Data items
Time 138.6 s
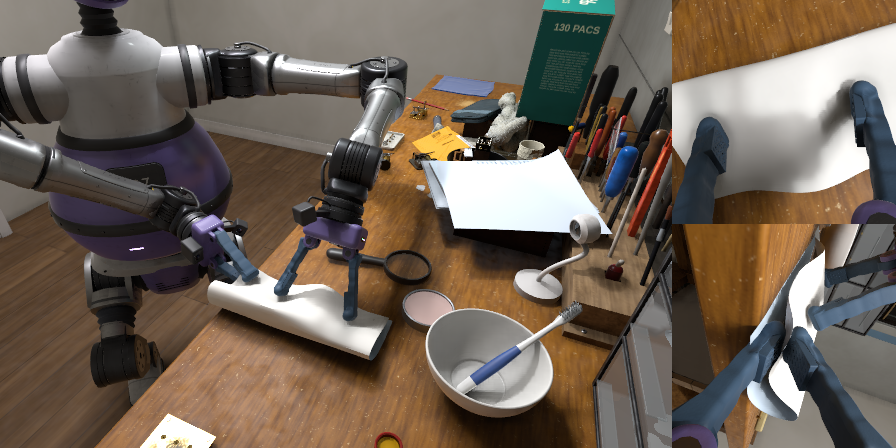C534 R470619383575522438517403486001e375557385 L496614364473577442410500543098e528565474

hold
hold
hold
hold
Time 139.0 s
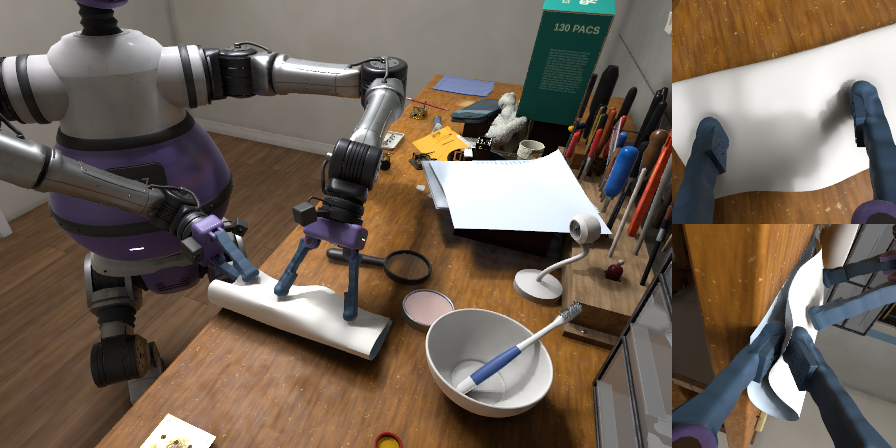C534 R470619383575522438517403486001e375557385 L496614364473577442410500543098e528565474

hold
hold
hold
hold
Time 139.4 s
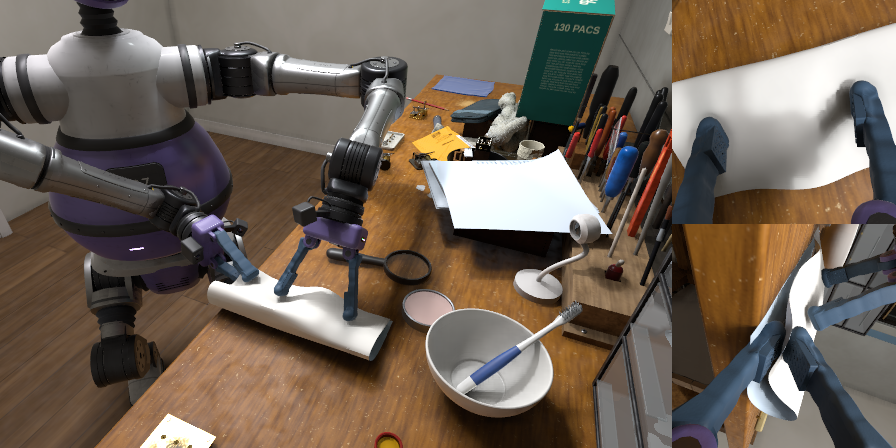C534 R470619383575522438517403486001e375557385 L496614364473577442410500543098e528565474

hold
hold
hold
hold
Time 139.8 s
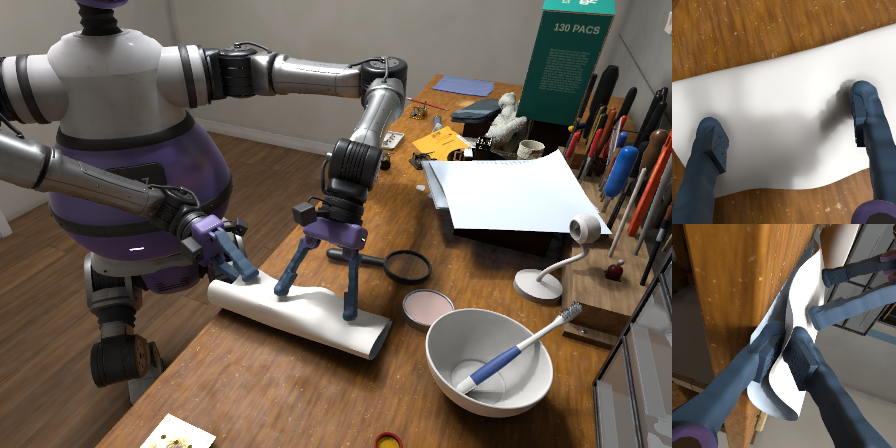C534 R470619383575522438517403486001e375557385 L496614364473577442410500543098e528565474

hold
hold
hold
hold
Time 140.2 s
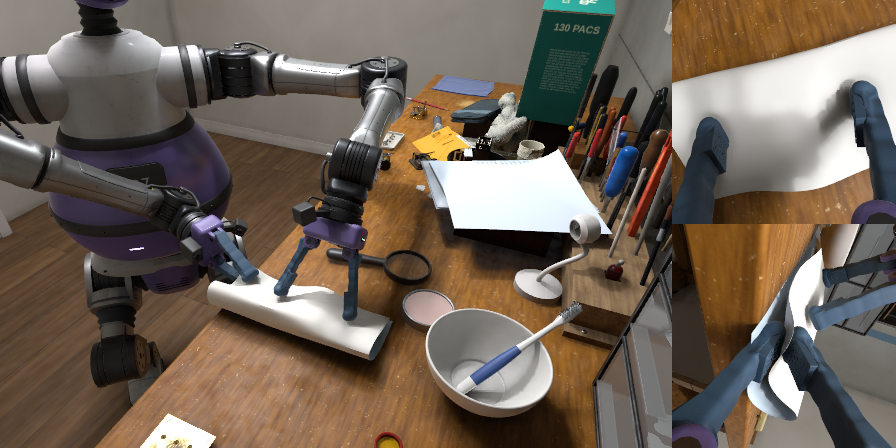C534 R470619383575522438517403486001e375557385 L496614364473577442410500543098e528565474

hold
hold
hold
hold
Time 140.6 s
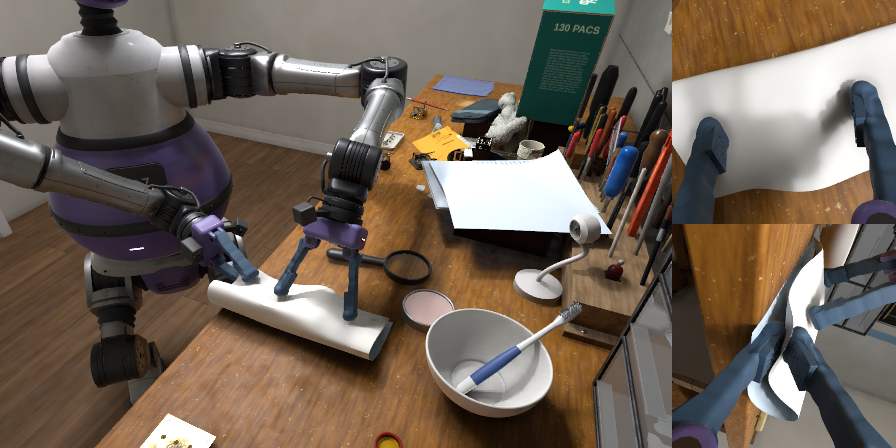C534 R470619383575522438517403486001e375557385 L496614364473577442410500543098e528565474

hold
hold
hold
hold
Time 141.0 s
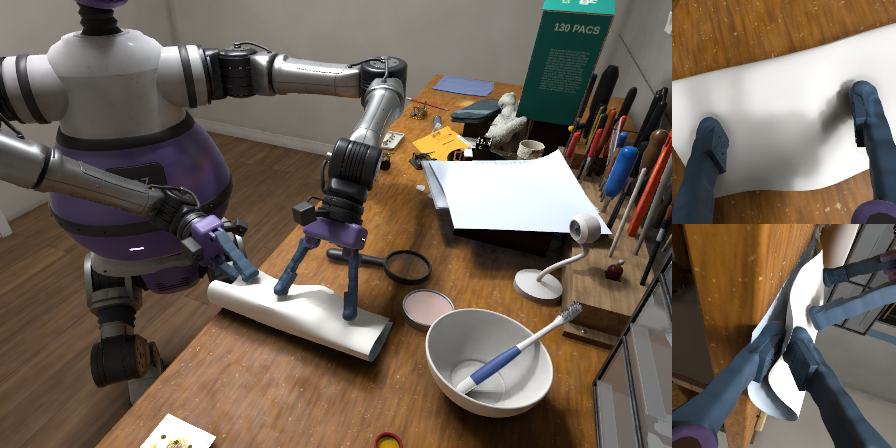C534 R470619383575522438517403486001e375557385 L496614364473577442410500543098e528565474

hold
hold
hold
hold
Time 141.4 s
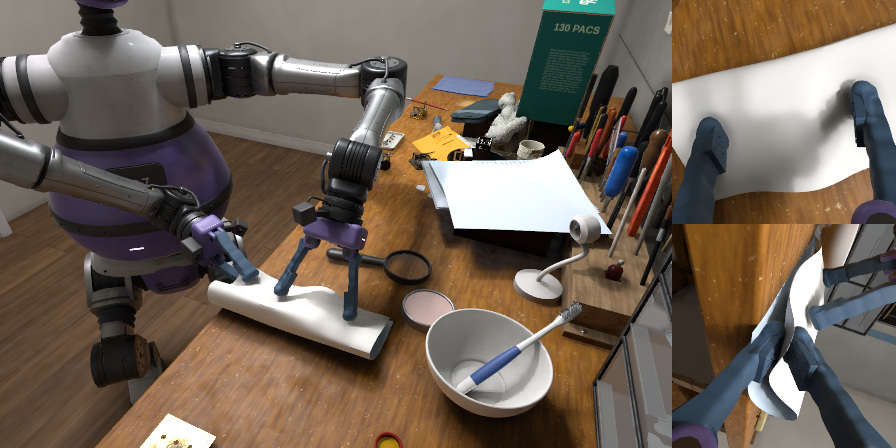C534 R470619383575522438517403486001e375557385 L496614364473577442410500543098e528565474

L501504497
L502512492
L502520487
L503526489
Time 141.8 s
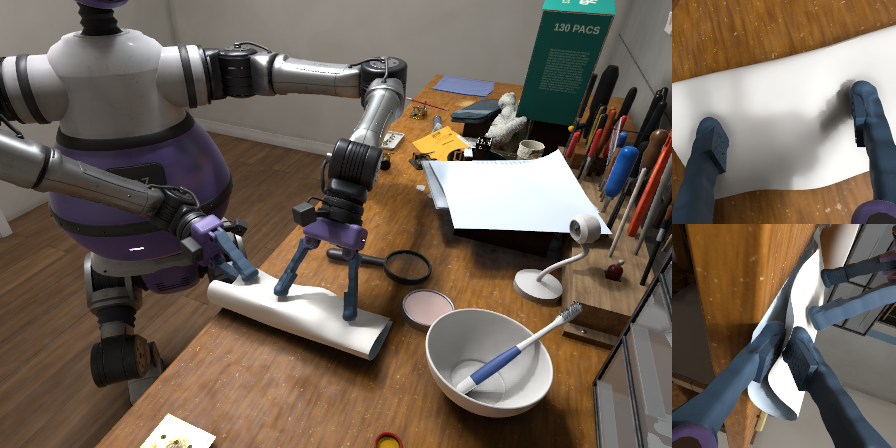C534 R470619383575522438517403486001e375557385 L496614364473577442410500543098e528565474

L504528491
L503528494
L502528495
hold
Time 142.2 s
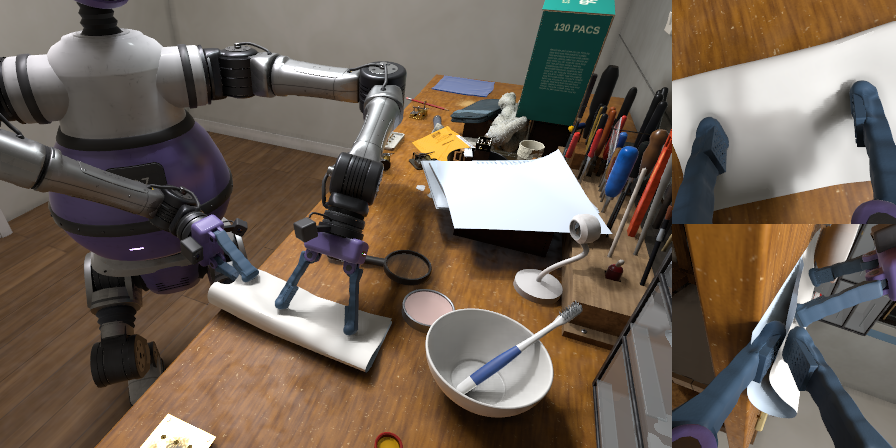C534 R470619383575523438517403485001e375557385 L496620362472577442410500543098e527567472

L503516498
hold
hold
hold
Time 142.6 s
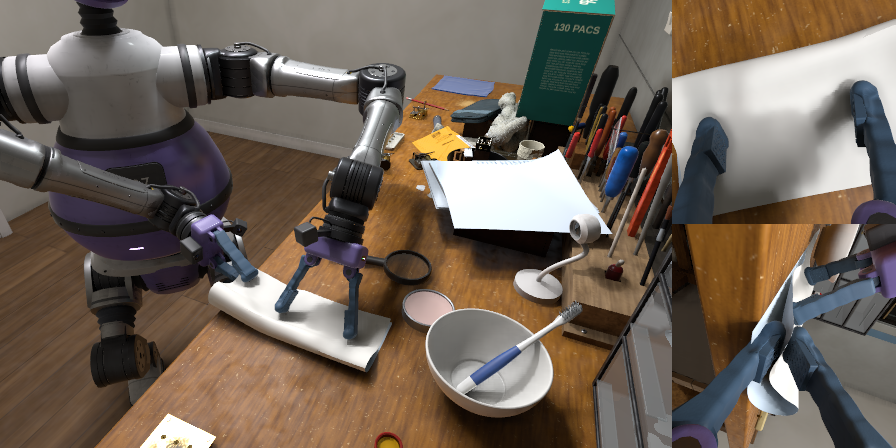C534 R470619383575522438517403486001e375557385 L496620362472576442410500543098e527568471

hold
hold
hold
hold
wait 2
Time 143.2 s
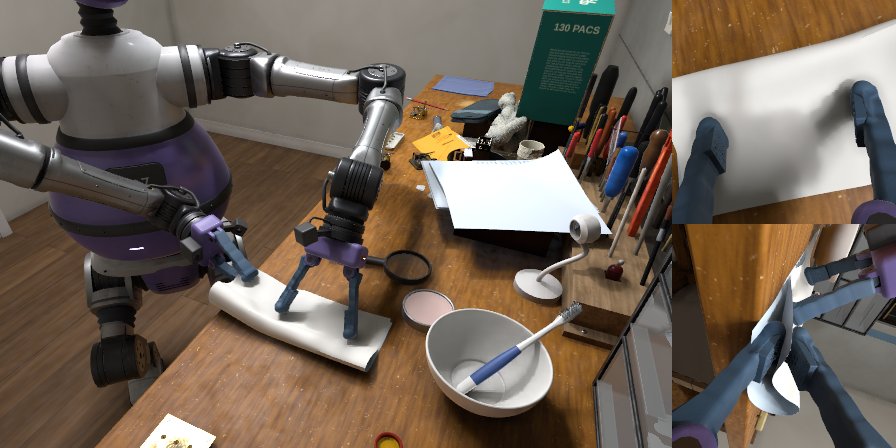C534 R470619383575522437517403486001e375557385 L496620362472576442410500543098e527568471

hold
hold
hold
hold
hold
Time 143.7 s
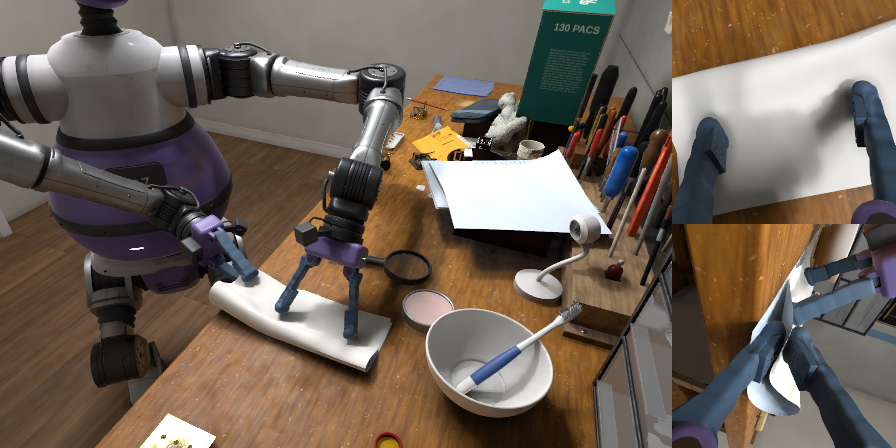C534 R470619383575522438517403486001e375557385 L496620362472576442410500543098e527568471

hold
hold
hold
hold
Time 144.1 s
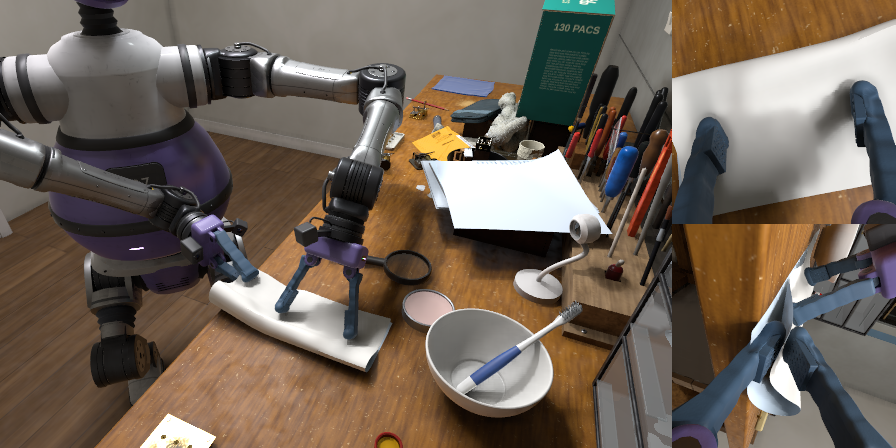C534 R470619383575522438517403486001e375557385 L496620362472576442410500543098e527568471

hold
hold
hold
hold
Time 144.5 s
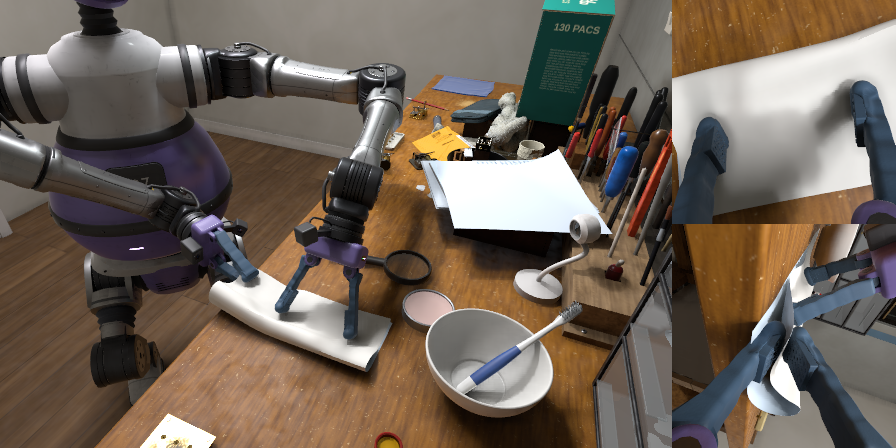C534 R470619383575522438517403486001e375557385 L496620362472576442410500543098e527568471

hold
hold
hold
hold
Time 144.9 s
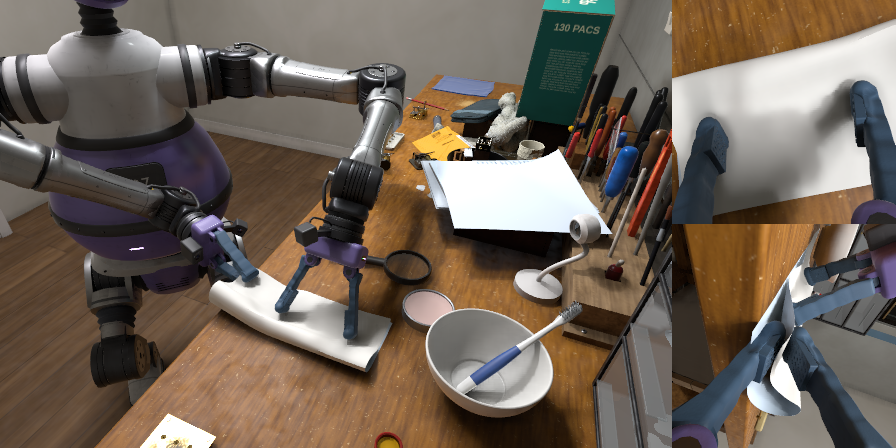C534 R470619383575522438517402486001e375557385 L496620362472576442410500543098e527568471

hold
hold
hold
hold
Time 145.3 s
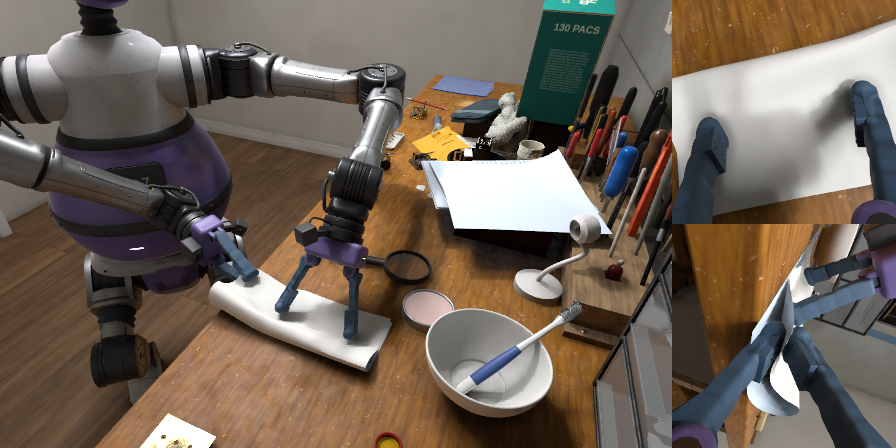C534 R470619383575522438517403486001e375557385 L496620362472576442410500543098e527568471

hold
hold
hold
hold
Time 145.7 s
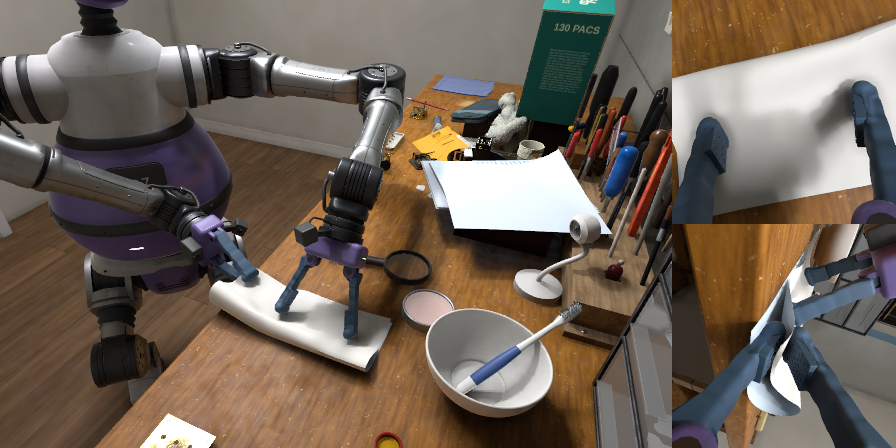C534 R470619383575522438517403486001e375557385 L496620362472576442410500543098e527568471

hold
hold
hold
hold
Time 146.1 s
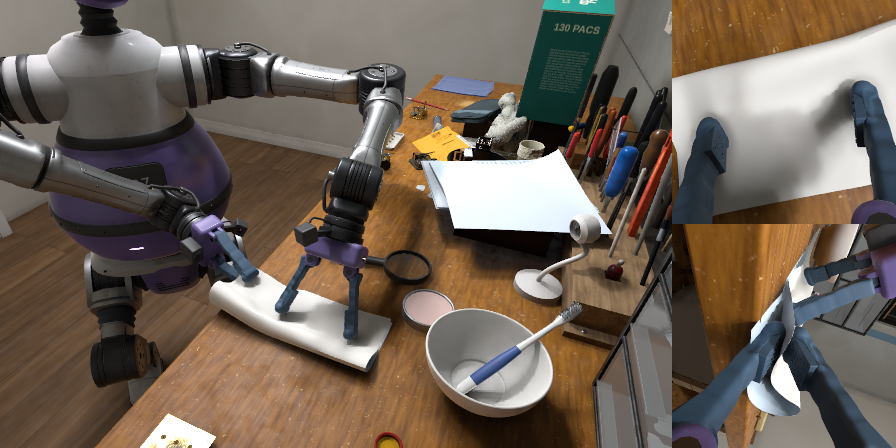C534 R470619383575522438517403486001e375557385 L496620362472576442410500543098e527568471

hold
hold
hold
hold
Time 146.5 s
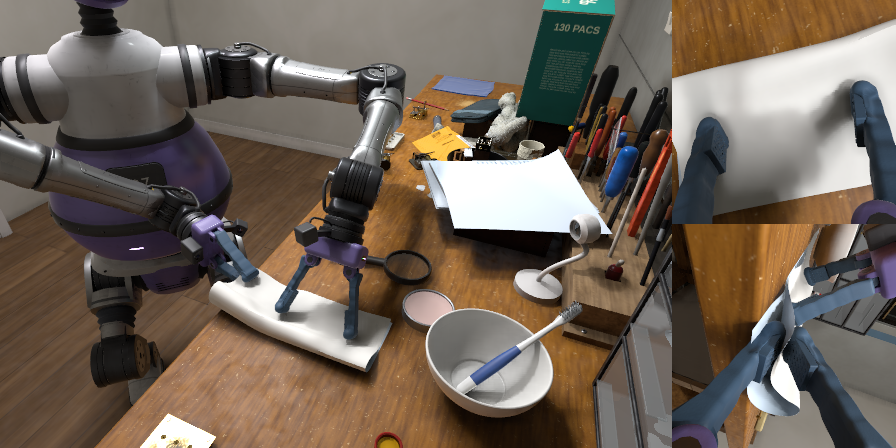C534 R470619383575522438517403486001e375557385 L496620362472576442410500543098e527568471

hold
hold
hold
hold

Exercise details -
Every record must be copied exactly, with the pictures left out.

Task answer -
Time 138.6 s
C534 R470619383575522438517403486001e375557385 L496614364473577442410500543098e528565474

hold
hold
hold
hold
Time 139.0 s
C534 R470619383575522438517403486001e375557385 L496614364473577442410500543098e528565474

hold
hold
hold
hold
Time 139.4 s
C534 R470619383575522438517403486001e375557385 L496614364473577442410500543098e528565474

hold
hold
hold
hold
Time 139.8 s
C534 R470619383575522438517403486001e375557385 L496614364473577442410500543098e528565474

hold
hold
hold
hold
Time 140.2 s
C534 R470619383575522438517403486001e375557385 L496614364473577442410500543098e528565474

hold
hold
hold
hold
Time 140.6 s
C534 R470619383575522438517403486001e375557385 L496614364473577442410500543098e528565474

hold
hold
hold
hold
Time 141.0 s
C534 R470619383575522438517403486001e375557385 L496614364473577442410500543098e528565474

hold
hold
hold
hold
Time 141.4 s
C534 R470619383575522438517403486001e375557385 L496614364473577442410500543098e528565474

L501504497
L502512492
L502520487
L503526489
Time 141.8 s
C534 R470619383575522438517403486001e375557385 L496614364473577442410500543098e528565474

L504528491
L503528494
L502528495
hold
Time 142.2 s
C534 R470619383575523438517403485001e375557385 L496620362472577442410500543098e527567472

L503516498
hold
hold
hold
Time 142.6 s
C534 R470619383575522438517403486001e375557385 L496620362472576442410500543098e527568471

hold
hold
hold
hold
wait 2
Time 143.2 s
C534 R470619383575522437517403486001e375557385 L496620362472576442410500543098e527568471

hold
hold
hold
hold
hold
Time 143.7 s
C534 R470619383575522438517403486001e375557385 L496620362472576442410500543098e527568471

hold
hold
hold
hold
Time 144.1 s
C534 R470619383575522438517403486001e375557385 L496620362472576442410500543098e527568471

hold
hold
hold
hold
Time 144.5 s
C534 R470619383575522438517403486001e375557385 L496620362472576442410500543098e527568471

hold
hold
hold
hold
Time 144.9 s
C534 R470619383575522438517402486001e375557385 L496620362472576442410500543098e527568471

hold
hold
hold
hold
Time 145.3 s
C534 R470619383575522438517403486001e375557385 L496620362472576442410500543098e527568471

hold
hold
hold
hold
Time 145.7 s
C534 R470619383575522438517403486001e375557385 L496620362472576442410500543098e527568471

hold
hold
hold
hold
Time 146.1 s
C534 R470619383575522438517403486001e375557385 L496620362472576442410500543098e527568471

hold
hold
hold
hold
Time 146.5 s
C534 R470619383575522438517403486001e375557385 L496620362472576442410500543098e527568471

hold
hold
hold
hold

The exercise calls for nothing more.